Hello list,

these clean-ups and minor speedups complete some TODOs and semi-finished changes I have gathered in the ELF backend. In a nutshell:

Fixed comment style, used INT_BITS_STRLEN_BOUND from gnulib to be future proof on integer representation string length, replaced long arguments in fast printing functions with HOST_WIDE_INT that is always a larger type (also asserted that), converted some never-negative ints to unsigned. Guarded the output.h:default_elf_asm_output_* declarations, mimicking varasm.c (I'm not exactly sure why this is guarded in the first place). Changed default_elf_asm_output_* to be clearer and faster, they now fwrite() line by line instead of putting char by char. Implemented fast octal output in default_elf_asm_output_*, this should give a good boost to -flto, but I haven't measured a big testcase for this one.

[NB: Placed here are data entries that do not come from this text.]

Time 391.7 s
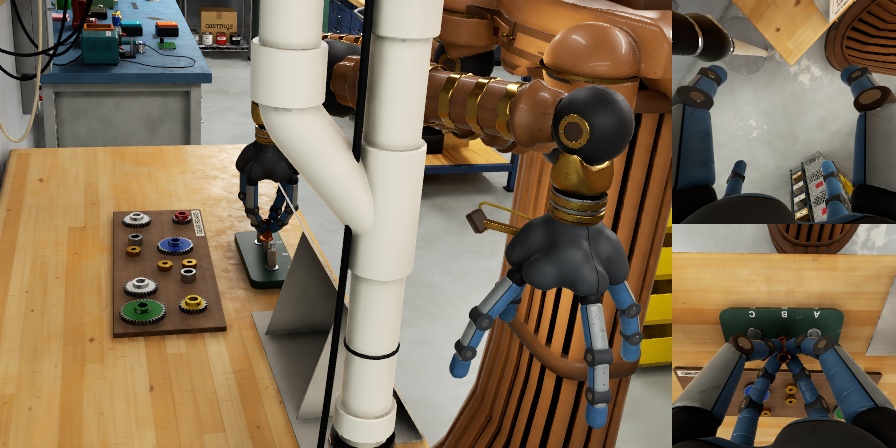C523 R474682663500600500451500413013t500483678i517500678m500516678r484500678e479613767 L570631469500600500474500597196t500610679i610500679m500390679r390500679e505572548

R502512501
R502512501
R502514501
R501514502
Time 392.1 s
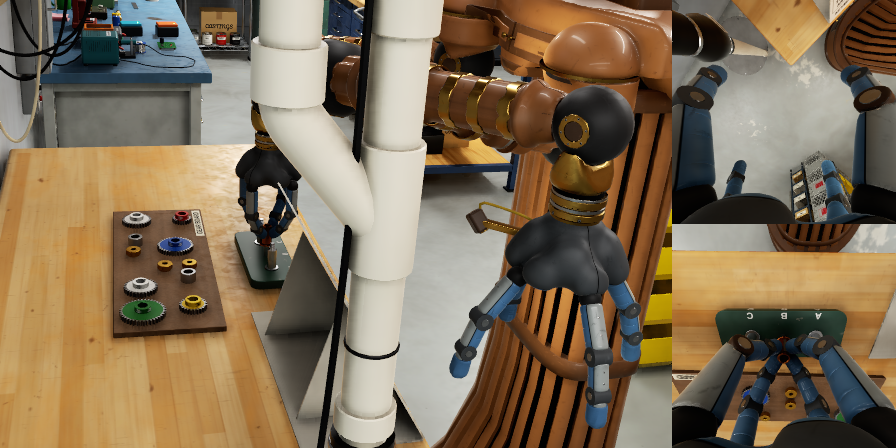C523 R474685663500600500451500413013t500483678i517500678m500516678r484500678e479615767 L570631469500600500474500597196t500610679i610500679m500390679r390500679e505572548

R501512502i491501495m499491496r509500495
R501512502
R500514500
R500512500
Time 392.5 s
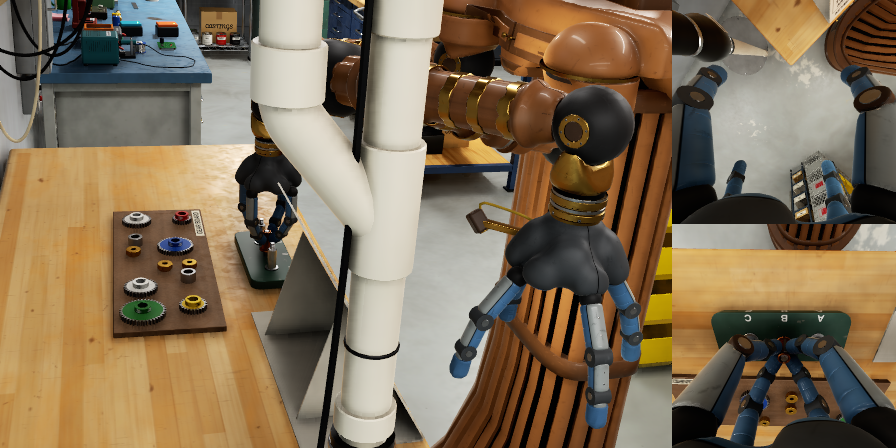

All in all I get a speed-up of ~30 M instr out of ~2 G instr, for -g3 compilation of reload.c. Actually saving all the putc() calls gives more significant gain, but I lost a tiny bit because of converting [sf]print_* functions to HOST_WIDE_INT from long, for PR 51094. So on i586 which has HOST_WIDE_INT 8 byte wide, I can see slow calls to __u{div,mod}di3 taking place. I don't know whether there is a meaning in writing LEB128 values greater than 2^31 but I could change all that to HOST_WIDEST_FAST_INT if you think so.

Time savings are minor too, about 10 ms out of 0.85 s. Memory usage is the same. Bootstrapped on x86, no regressions for C,C++ testsuite.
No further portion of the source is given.